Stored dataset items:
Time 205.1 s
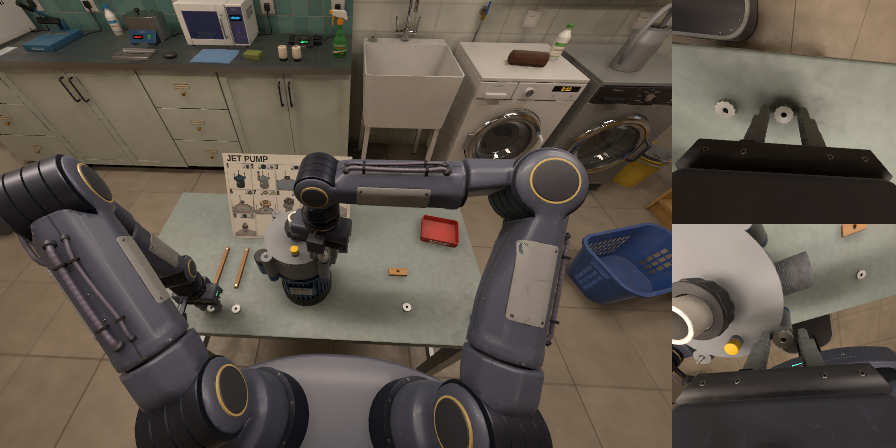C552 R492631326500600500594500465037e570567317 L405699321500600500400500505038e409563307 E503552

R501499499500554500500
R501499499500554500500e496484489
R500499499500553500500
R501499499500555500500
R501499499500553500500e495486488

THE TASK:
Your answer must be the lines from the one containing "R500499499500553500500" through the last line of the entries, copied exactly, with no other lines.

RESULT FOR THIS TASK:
R500499499500553500500
R501499499500555500500
R501499499500553500500e495486488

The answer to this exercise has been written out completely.